The centuries old questions, Is it true that you're nobody until somebody loves you? Can women have sex like men? Can we be happy alone? seems central in the development of the whole plot. In pursuit of the answers the four characters changed sexual partners as often as I changed my underwear and disposed them off as easily as, hmmmm wait I was just about to say my underwear too, but I dont. Every relationship that the characters went through distant themselves from the emotional and economic securities and every failed relationship ended up the most convenient form of self-help, Shopping. A pair of shoes will soothed hurt feeling, broken heart could be mend by a handbag, powerlessness by a dress and the disappointment of love was replaced by the joy of Gucci. It is a society where everything is consumable.

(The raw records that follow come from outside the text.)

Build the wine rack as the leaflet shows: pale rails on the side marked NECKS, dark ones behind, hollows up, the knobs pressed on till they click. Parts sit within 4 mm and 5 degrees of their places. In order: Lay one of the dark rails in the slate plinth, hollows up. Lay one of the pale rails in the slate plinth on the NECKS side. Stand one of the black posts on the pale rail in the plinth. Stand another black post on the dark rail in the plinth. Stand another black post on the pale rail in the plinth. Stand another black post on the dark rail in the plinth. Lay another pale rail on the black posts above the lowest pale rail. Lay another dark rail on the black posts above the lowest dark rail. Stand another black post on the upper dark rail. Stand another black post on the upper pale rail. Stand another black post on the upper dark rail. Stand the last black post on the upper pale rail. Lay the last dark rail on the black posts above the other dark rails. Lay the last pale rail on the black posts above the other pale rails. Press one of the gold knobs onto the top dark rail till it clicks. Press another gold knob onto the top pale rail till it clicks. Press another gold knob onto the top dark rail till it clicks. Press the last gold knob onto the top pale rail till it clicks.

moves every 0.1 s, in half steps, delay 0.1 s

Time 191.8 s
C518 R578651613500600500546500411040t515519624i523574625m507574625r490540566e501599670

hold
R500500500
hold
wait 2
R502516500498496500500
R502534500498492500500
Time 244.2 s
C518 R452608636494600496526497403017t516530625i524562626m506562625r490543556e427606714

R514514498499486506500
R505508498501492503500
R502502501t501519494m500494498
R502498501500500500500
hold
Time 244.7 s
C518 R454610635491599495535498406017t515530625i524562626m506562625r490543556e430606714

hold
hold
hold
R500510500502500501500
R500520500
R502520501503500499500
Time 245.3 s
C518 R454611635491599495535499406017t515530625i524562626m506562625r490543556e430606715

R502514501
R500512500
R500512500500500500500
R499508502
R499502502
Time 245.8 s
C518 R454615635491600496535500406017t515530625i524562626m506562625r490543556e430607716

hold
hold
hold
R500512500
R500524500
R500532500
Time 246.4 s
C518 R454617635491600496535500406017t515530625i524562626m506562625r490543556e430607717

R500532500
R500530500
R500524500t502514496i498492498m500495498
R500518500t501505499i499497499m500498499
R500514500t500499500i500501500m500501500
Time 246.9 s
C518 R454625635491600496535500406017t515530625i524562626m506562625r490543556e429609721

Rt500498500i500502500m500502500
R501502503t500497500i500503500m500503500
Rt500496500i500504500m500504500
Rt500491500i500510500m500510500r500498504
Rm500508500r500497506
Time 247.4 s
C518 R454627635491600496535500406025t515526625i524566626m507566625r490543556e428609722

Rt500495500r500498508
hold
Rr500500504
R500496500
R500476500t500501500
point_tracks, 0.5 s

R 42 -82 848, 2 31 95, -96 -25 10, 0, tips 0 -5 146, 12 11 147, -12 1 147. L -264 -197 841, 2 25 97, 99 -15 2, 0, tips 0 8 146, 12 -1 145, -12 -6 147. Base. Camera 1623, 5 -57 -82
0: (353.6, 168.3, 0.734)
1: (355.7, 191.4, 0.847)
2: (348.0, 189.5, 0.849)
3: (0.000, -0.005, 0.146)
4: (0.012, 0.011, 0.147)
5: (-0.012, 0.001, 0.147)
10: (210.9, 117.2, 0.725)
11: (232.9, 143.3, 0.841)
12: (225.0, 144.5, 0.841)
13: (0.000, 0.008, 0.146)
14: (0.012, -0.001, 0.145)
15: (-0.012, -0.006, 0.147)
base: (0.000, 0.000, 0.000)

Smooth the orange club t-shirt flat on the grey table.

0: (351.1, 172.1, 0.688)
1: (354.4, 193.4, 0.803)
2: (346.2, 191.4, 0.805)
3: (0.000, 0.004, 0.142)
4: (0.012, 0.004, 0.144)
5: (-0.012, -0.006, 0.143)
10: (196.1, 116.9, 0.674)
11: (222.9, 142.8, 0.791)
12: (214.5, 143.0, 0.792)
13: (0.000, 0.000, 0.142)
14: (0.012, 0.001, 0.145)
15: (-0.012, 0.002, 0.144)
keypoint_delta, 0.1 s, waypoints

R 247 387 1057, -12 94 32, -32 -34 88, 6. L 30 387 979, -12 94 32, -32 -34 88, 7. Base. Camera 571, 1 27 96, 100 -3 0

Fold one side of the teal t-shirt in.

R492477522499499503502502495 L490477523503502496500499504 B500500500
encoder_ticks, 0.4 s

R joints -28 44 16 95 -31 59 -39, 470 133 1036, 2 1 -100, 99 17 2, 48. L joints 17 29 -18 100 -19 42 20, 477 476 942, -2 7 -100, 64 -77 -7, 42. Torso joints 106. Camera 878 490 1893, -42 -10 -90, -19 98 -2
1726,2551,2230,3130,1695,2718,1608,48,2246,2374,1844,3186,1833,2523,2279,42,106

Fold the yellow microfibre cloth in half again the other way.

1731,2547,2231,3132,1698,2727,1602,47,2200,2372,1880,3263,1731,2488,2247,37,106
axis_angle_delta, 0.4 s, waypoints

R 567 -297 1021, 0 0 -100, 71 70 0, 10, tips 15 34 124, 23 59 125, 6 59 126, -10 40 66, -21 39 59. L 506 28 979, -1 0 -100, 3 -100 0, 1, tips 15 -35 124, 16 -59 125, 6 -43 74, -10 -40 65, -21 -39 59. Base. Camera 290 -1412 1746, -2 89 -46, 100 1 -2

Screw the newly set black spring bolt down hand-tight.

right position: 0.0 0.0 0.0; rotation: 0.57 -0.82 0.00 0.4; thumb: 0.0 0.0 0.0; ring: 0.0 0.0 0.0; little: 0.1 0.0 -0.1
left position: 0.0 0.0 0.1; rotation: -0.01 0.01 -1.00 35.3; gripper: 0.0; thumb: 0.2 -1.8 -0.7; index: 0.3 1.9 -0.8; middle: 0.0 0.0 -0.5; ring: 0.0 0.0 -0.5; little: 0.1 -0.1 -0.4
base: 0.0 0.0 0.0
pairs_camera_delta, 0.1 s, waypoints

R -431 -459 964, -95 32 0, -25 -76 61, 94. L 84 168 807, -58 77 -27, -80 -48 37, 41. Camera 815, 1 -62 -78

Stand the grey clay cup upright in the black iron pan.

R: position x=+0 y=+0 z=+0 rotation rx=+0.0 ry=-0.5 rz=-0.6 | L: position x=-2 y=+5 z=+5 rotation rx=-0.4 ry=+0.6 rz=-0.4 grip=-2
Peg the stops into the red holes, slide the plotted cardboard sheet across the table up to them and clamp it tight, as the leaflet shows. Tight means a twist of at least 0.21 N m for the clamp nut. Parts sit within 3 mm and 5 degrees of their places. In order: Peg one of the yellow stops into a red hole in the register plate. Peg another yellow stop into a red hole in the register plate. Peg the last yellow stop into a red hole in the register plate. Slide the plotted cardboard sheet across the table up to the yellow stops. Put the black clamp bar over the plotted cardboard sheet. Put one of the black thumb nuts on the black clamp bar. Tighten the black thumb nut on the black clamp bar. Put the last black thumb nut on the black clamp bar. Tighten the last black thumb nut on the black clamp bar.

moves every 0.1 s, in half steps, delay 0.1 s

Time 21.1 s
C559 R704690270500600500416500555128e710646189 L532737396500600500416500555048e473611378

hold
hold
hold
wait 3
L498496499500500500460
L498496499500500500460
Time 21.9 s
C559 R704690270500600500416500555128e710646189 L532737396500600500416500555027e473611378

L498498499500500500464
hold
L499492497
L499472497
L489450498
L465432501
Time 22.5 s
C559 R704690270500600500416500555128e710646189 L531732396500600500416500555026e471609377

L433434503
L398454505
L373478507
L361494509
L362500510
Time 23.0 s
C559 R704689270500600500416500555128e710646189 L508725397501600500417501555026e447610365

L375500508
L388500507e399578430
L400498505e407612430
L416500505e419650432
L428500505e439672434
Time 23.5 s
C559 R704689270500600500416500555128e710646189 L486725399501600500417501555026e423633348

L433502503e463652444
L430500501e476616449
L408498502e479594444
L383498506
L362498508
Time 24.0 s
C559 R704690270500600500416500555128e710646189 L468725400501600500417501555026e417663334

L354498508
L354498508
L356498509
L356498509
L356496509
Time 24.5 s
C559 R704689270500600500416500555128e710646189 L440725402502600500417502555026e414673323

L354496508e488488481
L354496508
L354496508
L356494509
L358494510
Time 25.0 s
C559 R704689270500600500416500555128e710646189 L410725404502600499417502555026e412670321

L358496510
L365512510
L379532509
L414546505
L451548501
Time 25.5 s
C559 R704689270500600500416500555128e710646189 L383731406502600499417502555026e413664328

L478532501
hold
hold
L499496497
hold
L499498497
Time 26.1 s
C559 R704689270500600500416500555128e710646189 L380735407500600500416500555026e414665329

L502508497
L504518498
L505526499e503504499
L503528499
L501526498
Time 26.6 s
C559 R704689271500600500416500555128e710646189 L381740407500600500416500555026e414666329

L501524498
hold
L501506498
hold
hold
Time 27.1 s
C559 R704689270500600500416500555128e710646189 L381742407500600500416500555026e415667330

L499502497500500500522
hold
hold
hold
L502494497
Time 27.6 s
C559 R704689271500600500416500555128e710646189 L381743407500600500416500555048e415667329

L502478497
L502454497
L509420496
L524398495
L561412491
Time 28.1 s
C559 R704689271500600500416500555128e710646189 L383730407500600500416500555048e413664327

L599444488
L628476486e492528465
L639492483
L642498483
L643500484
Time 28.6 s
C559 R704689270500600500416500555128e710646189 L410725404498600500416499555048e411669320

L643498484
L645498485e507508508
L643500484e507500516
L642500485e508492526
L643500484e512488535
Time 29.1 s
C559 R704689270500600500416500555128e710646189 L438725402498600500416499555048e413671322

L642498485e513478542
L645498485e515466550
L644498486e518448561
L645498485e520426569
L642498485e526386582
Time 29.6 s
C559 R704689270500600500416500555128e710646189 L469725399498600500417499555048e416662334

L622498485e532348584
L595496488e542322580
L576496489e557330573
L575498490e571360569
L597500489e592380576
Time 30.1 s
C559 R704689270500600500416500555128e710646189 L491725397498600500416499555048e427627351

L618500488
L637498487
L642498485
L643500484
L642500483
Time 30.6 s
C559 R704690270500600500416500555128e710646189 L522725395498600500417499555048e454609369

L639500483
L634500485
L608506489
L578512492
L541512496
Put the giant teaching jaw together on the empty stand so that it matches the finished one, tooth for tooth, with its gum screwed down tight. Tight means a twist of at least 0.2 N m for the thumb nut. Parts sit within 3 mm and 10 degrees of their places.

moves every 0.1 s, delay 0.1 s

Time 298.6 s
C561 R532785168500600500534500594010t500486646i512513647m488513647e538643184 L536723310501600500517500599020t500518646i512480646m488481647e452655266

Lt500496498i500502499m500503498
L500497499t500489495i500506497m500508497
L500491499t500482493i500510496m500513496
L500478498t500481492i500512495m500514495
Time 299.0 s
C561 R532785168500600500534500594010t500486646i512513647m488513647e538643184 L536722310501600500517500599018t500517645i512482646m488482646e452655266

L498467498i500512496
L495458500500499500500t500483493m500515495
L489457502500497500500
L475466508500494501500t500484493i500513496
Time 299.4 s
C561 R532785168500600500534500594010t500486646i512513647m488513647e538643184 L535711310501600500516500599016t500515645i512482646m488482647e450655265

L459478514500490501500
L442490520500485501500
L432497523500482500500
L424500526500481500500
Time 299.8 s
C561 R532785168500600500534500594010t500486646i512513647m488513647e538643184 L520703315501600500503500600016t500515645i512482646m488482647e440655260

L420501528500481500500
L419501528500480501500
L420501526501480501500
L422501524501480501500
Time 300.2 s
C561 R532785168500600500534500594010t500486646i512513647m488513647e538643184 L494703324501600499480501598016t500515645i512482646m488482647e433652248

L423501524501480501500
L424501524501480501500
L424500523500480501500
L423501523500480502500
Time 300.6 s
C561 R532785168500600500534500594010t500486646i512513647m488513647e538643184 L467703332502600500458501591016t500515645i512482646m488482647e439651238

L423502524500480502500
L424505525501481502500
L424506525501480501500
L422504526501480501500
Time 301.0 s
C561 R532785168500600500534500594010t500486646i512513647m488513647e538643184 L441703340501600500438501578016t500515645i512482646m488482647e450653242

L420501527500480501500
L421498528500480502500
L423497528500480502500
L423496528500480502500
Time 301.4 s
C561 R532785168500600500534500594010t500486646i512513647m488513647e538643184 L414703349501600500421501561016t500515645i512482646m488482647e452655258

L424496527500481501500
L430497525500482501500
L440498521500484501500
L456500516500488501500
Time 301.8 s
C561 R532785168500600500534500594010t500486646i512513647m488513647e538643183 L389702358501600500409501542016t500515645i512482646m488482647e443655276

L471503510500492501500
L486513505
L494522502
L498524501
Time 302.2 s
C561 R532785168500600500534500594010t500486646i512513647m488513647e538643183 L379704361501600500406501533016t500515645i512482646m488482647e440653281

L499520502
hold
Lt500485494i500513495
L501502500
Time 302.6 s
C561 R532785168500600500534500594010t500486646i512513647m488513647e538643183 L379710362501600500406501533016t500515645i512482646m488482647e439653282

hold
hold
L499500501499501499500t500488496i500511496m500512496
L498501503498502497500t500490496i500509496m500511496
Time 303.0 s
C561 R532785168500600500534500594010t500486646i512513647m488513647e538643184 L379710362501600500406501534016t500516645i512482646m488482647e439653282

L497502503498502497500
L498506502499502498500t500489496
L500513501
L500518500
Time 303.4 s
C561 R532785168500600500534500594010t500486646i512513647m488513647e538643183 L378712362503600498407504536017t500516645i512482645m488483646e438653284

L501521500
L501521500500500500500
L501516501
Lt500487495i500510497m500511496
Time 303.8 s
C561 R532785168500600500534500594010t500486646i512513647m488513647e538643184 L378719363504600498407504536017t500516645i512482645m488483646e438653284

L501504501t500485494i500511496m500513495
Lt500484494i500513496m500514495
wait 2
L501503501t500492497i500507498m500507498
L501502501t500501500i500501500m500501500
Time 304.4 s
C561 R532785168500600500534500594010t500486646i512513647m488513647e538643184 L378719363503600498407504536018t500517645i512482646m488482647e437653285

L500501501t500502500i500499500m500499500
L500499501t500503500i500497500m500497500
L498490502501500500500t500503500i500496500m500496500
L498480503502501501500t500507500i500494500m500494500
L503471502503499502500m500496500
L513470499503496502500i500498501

But as we must, the characters in Sex and the City eventually had to deal with aging, babies that cannot be postponed any longer, illness, and death. For the characters to ring true, they had to face the questions that being human creates. And nothing else makes us more human than our decaying and aging bodies.
Albeit much that has been said, I am still as confused as I was with what the series is trying to portray, Heck it is not that I am saying that Sex and the City is a bad show, it was created by a gay guy for god sake, so how bad can it be?
Saturday, May 24, 2008
The Movie that Was Not

I have been to many movies which I end sleeping through the show instead of making my money worth its while. The last time that I slept through a movie sound asleep not knowing what happened was watching Elektra. I only remembered waking up mid way through the show and seeing the Jennifer Garner doing the most mind bobbling mid-air leg spread which every one in the right sense would know that it is impossible. As soon as she completes the mid-air split, my brain quickly switches off to the end of the show. I supposed the only thing that I enjoyed about the movie was her red latex jumpsuit.... what's up with that dude. I can only imagine what she had to go through putting it on and taking it off. :-) Well at least if I am there watching her taking it off it will be a treat of a lifetime.
I was extremely disappointed watching Indiana Jones after all the hype about the show, I am forced to realised that Harrison Ford is just getting too old. I like many others have reached a movie buff conclusion that it is simply impossible to top an iconic, legendary film or series. The original can't be beat, and is next to impossible to match. Doesn't matter who directs, stars, the effects, etc - can't be done. Crystal Skull simply let us down on the simple stuff. I seriously, faithfully and eagerly wanted to love the movie - but I was disappointed.
George Lucas and the other old guy 'Steven Spielberg' (Sorry dude I forgot your name for an instance and had to google it" had said that they were all waiting for the "right" script to make another Indy film - that sounded good. But it appears that wasn't really true. I have to assume they all just decided the timing was "right" and it would be fun to get the old group together to do a flick - because the script was poor. The movie is more like an attempt at what an Indiana Jones adventure SHOULD look like - but with no real substance. A series of Indiana like dangerous situations and exploits strung together loosely with some attempts at humor thrown in. But no clear beginning to end plot. No disaster to avert, no one to rescue. Nothing in particular to root for... The actors seemed a bit uncomfortable to me - even Harrison Ford himself.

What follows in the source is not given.